ルーナ・プレーナからルーナ・ノワに形態変化するのに時間はほとんどかからない。だがファルケ・ウラガンの様な高速で動ける相手には形態変化のわずかな時間は致命的な隙になってしまう。そこでシモンは考えたのだ。身体の一部の身形態変化する事が出来ればと、それなら隙は出来ない。それを敢行する為、障壁の上に張る結界を二属性のものにし、杯と円盤は待機させておき、ここぞという所で取り込み両腕の形態変化を敢行したのだった。
ファルケ・ウラガンの急降下の勢いが止まり地面に足を付き、ルーナ・プレーナと正面から対峙する形のなる。

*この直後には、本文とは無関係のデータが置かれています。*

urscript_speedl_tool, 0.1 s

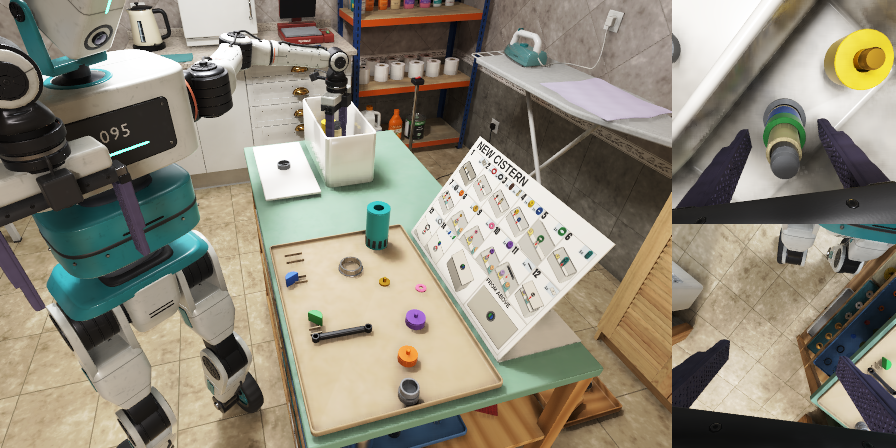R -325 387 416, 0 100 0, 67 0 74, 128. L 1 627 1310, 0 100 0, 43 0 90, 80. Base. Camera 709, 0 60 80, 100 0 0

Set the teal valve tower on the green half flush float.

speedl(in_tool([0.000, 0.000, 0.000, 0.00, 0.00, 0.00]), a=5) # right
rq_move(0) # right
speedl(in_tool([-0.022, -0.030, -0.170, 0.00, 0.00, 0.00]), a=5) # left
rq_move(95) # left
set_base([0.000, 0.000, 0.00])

「……両手で受け止めるなど……普通は考えんぞ……バカかキサマ?」
それにシモンは答えない。三体式の構えから中段突き―――崩拳を食らわせた。腹部に深々と拳が突き刺さりファルケ・ウラガンは吹っ飛んだ。
「シモン君!」
後ろからインディ・ゴウが駆けてきた。インディ・ゴウの頭上には太極球が浮いていた。
「シモン君……ルーナ・プレーナのその両腕……どうしたの?」
「それは後で、それより……」
倒れていたファルケ・ウラガンがユラリと立ち上がりルーナ・プレーナとインディ・ゴウを射抜くように睨みつけていた。
「一度ならず二度までもくだらない小細工で……ここまで我を……クソォォォォ!!!!」
怒髪天を突いたファルケ・ウラガンは翼を広げ、高速振動させた。ファルケ・ウラガンの最大攻撃である音撃を行う前の予備動作だった。

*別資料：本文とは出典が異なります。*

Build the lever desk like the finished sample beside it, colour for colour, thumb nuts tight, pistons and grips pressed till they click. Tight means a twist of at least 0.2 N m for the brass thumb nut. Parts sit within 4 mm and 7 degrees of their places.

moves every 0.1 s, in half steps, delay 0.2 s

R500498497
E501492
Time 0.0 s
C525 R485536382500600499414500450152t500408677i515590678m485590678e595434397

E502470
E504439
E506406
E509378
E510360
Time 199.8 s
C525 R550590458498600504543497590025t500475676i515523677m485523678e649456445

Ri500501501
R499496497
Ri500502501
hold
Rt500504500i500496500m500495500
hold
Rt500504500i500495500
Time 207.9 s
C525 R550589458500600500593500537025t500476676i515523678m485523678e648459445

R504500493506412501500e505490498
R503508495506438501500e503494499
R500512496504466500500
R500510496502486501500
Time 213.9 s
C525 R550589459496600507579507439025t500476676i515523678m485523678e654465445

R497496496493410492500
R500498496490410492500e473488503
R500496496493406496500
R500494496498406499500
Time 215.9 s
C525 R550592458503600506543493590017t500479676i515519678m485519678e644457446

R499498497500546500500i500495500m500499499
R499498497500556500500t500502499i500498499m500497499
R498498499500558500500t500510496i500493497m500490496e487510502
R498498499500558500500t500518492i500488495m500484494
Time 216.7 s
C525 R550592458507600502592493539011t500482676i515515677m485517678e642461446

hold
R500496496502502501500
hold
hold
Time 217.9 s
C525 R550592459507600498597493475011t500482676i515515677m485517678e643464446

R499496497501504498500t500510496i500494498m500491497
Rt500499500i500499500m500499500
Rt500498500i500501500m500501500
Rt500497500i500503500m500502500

「その攻撃は無意味よ。こっちには太極球がある。お前の攻撃は跳ね返されるよ」
(そうだ、そうだ)
サリナの言葉とインディ・ゴウの思念にファルケ・ウラガンは笑う。
「…その球はこちらの攻撃を全て受け止める事が出来るのか? さっきの攻撃は全力で放ったものではないぞ。今度は手加減なしの全力の音撃を食らわせてくれる!! 負ければ間違いなくどちらかが死ぬ……二体の偽の神よ! 勝負だ!!」
燃え上がるような闘志がファルケ・ウラガンの肉体が一回り大きくなったように見える。こちらが有利であるのにインディ・ゴウは気圧され一歩後ろに下がってしまう。
「下がっちゃダメですよ、サリナさん」
下がるインディ・ゴウの肩に手を置くルーナ・プレーナ。ルーナ・プレーナの腕は本来の物に戻っており、杯と円盤はルーナプレーナの週に浮遊していた。
「でもシモン君……」
(何か……一皮むけたって感じだよ。マズいよ、シモン兄ちゃん)
不安げなサリナの声とインディ・ゴウの思念にシモンは落ち着いた声で答える。